Они ушли, а я подумал: сколько же пустоты вокруг нашей театральной жизни! Именно пустоты, потому что у многих молодых людей в силу каких-то общественных {347} обстоятельств образовался духовный вакуум, ничем по-настоящему не заполненный. И мы иногда тщимся этой пустоте подыгрывать. Быть на уровне «новых веяний». А их нет, это одни только слова, которые родились в чьих-то устах и переходят от одного молодого человека к другому, еще более молодому. Почему-то именно Таганка окружена вот такой молодежной пустотой, пустым и бессмысленным любопытством, пустыми разговорами и т. п. Та молодая прекрасная публика, которая окружала этот театр лет двадцать назад, теперь повзрослела и живет чем-то совсем другим, а новой молодой и чуткой аудитории театр еще не вырастил — на это нужно время. Сейчас явно какой-то промежуточный момент. Его надо провести очень умно, не растерявшись, и очень трезво, в серьезной работе. Очень внимательно приглядываться к тому, где и как будет возникать новый и настоящий интерес к театру, уже новому, живущему совсем в иное время, в иных условиях. Ни в коем случае не подыгрывать пустоте и не суетиться.

 

Вот кто-то хочет, во что бы то ни стало опередив других, освоить какую-то «большую и острую» тему, якобы нужную сейчас публике. Перегоняя друг друга, все бросаются в «откровенность», стремятся называть вещи своими именами, хотя это уже сделано в официальных инстанциях. Иначе многие и не решились бы на такую смелость, хотя сейчас бегут наперегонки. Мы хотим успеть, мы не хотим куда-то опоздать. «Куда? » — хочется спросить. «О, какой смелый спектакль! » — говорим мы. Только там ни грамма искусства. «О, какая поднята тема! » Только она поднята очень топорно.
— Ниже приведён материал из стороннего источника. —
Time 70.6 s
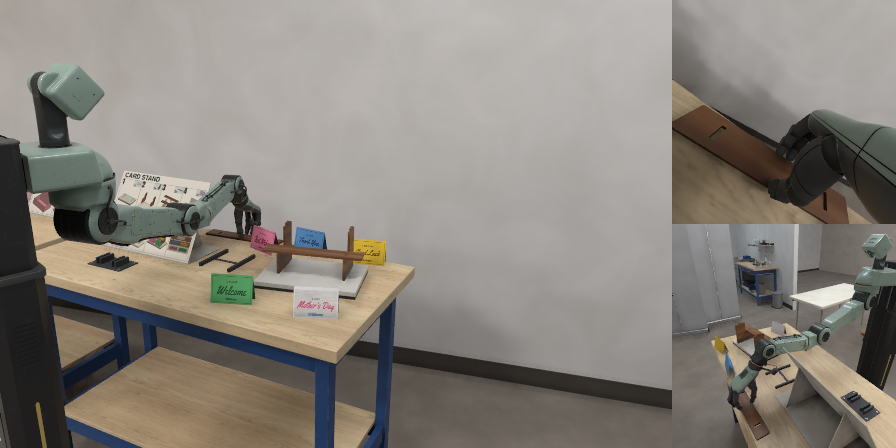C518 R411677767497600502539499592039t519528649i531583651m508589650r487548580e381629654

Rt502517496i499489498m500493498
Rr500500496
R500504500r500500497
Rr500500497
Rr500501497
Не очень хочется в этом беге участвовать. Мне кажется, что, как только начинается марафонский бег, — надо отойти в сторону. Возможно, я ошибаюсь, но марафонцы мне всегда почему-то кажутся смешными. Бежит {348} какое-то стадо не очень молодых людей в трусах и майках. Как будто, если уж хочется заниматься своим здоровьем, нельзя побежать одному по тихой улочке. Впрочем, я вовсе не хочу обижать марафонцев.

Но я смутно чувствую какую-то связь между очень разными на первый взгляд явлениями, и это меня тревожит. Как ни странно, есть связь между нашим театральным марафоном и разношерстной публикой, потерявшей свой театр или еще не нашедшей его. Есть связь между околотеатральной пустотой, к которой мы иногда подлаживаемся, и теми неприятными мне людьми в первых рядах партера, к которым подлаживается администрация, а иногда и актеры.
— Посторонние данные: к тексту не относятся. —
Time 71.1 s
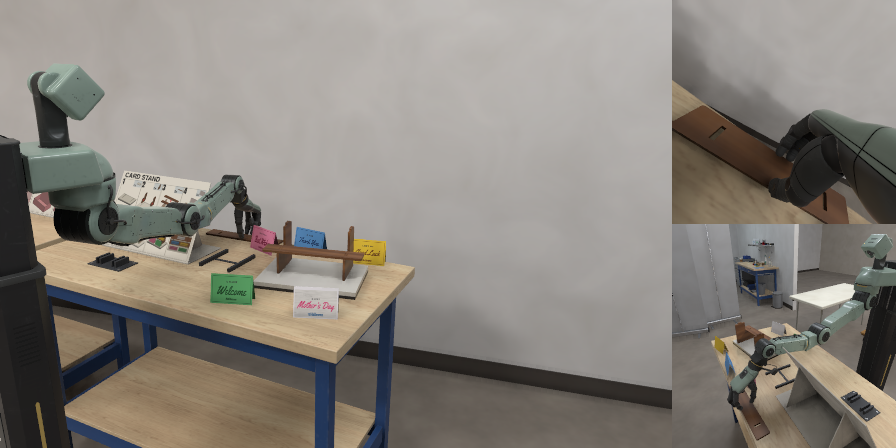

Подлаживаются, в общем, презирая. Приспосабливаются — потому что зависят.

Как сбросить всю эту глупую зависимость? Как отучить людей приспосабливаться к тому, что недостойно, хотя, может быть, еще и сильно и угнетает именно как сила?

Вот как далеко увели меня мысли о публике, хотя начал я с околотеатральных девочек. И, кстати, чуть не забыл совсем о другом, противоположном впечатлении.

 

Как я уже сказал, пригласили меня недавно встретиться со зрительской секцией Дома актера. Пошел я не слишком охотно, но помня, что несколько лет назад встретился там с очень милой и серьезной аудиторией.

Как ни странно, она сохранилась! Я даже стал узнавать лица некоторых людей из тех, что когда-то пропускал на Малую Бронную на свои спектакли.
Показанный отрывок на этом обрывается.